A couple of months seems to be a reasonable estimate for the time occupied by the wise men on their journey, so Mackinlay thinks (p. 158), and it is probable that they would not travel in hot weather, “as caravan journeys to Palestine were not made at that season of the year”. Hence, in order to select the particular period of the shining of the morning star which contained the Nativity, he says, “we must select one whose termination fell between the end of December and April, in order to allow of a previous two months’ journey in cool weather”. Evidently (according to his chart), the periods of the morning star ending May, (his BC 9) and July (his BC 6), must be rejected, because the termination of the period of shining of the morning star is not contained in the period December to April – the cool season in the northern hemisphere – in either year. Also, the years BC 10, 7 and 5 must be rejected, because none of them contains a termination of a period of the morning star.
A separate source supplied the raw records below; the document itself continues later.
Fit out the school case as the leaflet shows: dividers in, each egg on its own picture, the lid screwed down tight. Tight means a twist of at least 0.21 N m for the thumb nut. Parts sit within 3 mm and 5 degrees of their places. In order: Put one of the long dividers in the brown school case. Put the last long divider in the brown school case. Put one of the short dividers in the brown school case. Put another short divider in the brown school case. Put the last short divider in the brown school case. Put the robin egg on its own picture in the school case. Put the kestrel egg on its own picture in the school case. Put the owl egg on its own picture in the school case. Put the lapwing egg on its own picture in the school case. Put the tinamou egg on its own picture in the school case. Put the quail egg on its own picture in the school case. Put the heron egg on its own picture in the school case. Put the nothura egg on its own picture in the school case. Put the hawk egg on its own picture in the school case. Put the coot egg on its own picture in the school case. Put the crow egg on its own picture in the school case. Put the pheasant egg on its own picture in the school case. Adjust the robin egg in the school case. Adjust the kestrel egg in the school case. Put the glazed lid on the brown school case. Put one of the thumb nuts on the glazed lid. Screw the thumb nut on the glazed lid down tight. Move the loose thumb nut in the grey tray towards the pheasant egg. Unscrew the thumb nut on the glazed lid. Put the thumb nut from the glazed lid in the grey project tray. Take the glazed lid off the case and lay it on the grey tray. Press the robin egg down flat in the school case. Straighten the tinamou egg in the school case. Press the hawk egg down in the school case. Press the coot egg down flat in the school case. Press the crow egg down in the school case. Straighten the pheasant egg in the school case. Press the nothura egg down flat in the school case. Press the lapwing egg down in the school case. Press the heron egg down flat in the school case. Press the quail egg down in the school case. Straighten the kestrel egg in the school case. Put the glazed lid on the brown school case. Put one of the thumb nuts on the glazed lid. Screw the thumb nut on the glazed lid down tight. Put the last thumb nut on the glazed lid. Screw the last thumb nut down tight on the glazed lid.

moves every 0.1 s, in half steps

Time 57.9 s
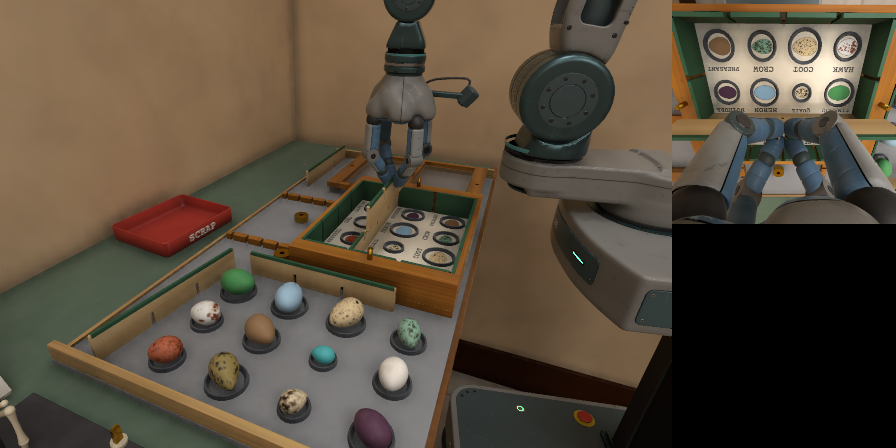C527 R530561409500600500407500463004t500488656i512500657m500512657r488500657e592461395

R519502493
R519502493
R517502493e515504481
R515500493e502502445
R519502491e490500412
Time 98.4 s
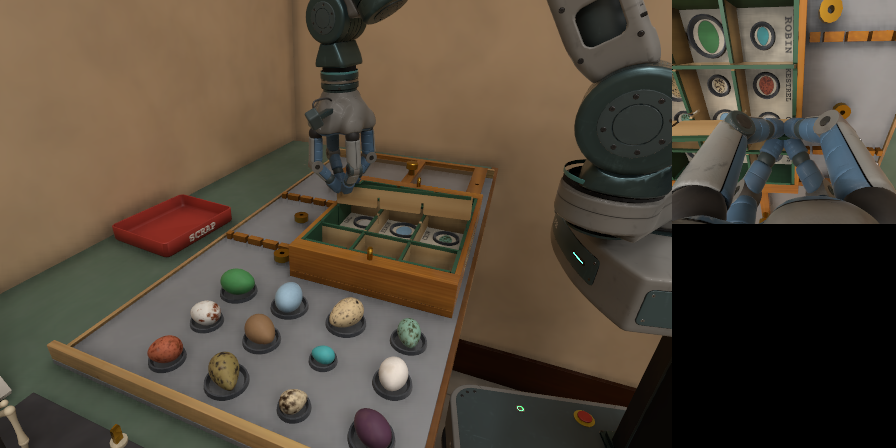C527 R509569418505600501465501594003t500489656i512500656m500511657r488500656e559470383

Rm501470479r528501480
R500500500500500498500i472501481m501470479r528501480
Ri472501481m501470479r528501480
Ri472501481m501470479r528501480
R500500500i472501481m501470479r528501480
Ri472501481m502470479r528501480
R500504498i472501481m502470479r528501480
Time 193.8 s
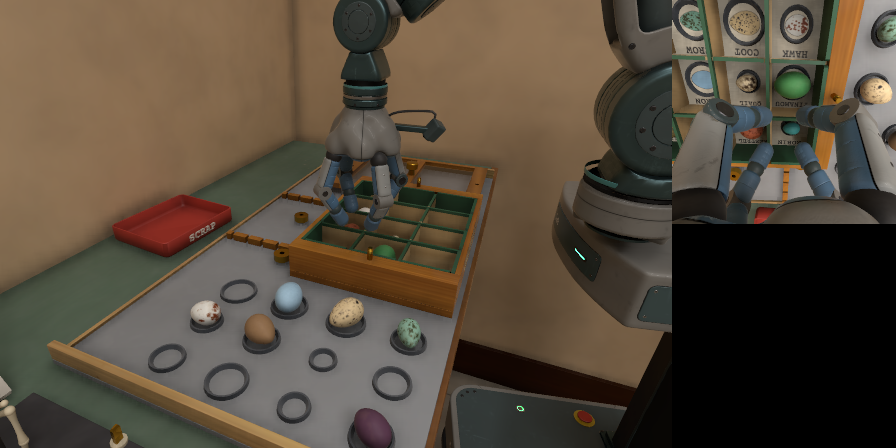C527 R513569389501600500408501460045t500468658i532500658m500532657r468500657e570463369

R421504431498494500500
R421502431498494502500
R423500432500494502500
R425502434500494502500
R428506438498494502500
As Mackinlay concludes from this: “The period of shining ending December, BC 8, satisfies the conditions perfectly” (p. 159).
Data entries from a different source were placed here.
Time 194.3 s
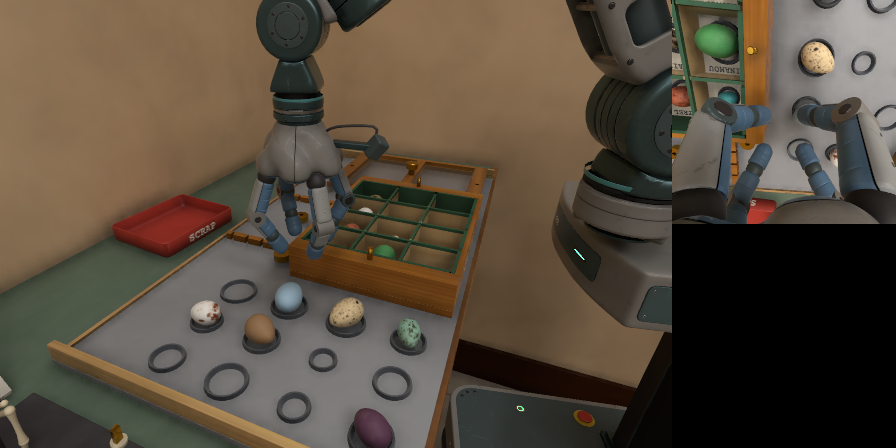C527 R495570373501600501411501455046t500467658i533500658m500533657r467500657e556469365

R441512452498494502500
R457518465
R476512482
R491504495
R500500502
The Magi came only a few months after the Nativity



We may reason perhaps that the Magi could have arrived in May, BC 9 for that would have involved heat only at the very end of the journey, which could have been borne. We find, however, other reasons which negative this time for their arrival.



Lewin (as quoted by Mackinlay, ibid.) has shown that the Nativity must have been in hot weather, which ends in Palestine during October. Sheep are folded securely in winter at night for protection, as they will feed during the day at that season of the year; but in the summer and early autumn, sheep will not eat during the heat of the day, so they have to be left to graze in the open at night guarded by shepherds (Luke 2:8). Thus the Rev. Thomas Maddock, whom we met in our Introduction, was right insofar as he described as “really too much to believe” the assertion that the shepherds were sitting “on the cold, frozen ground – in mid-winter - watching their sheep”. But he was quite wrong in attributing this ridiculous image to St. Luke, and in casting aspersion on the reliability of St. Luke’s narrative of the Nativity of Our Lord.
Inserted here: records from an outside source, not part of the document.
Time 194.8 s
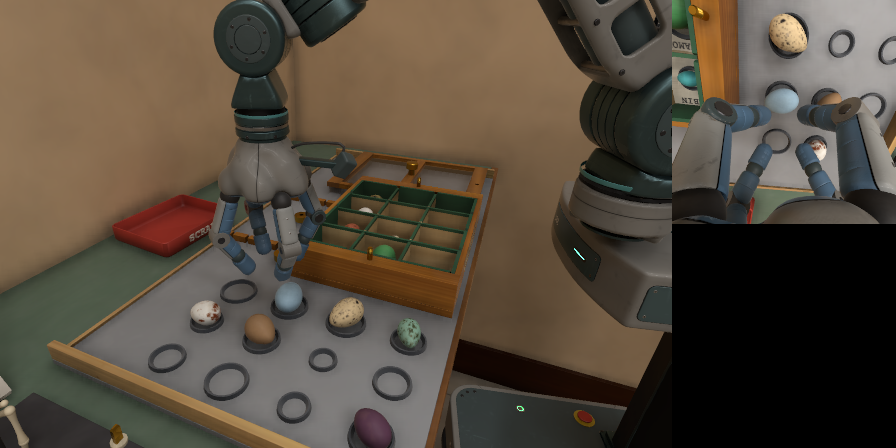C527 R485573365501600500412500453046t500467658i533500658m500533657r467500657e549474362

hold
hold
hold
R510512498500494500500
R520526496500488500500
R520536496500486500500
If the Magi arrived in May (Mackinlay’s BC 9), the Nativity could not have been later than the middle of April, because the Purification – which was forty days after birth – (Leviticus 12:2-4; Luke 2:22) – came before the visit of the Magi, as the Holy Family fled to Egypt immediately after the wise men had seen them (Matthew 2:13, 14).



Spring weather in the uplands of Judaea is somewhat uncertain, but it is not hot before May, for Dr. Jessup of Beirut states (as quoted by Mackinlay, p. 160) that his son was snowed up for two days in Bethel on the 10th of April, in 1886. Hence the Nativity could not have occurred in the year BC 9, but if the Magi paid their visit in May of that year, the Nativity must have been sometime in the hot weather of the previous year, BC 10 (Mackinlay’s estimate), when the morning star was shining, i.e. between August and October.



Supposing then the Nativity to have been in October, BC 10, we have an interval of seven months between the Nativity and the Magi’s visit. This long period is most unlikely, according to Mackinlay (pp. 160-161), “as the wise men would doubtless come as soon as they could, and they would not have allowed the cold months suitable for travel to slip away”. Also if the Nativity were in BC 10, the heralding given by the morning star could not have been much more than two months, “which is not so stately or so suitable as the seven months possible, if the Nativity were in BC 8” (p. 161).



Hence Mackinlay concludes that this line of investigation indicates the autumn of BC 8 for the Nativity, for we have seen that it took place in hot weather; the Magi most probably made their journey in cool weather, and it is not unlikely that the Nativity and the arrival of the Magi were more than a very few months apart.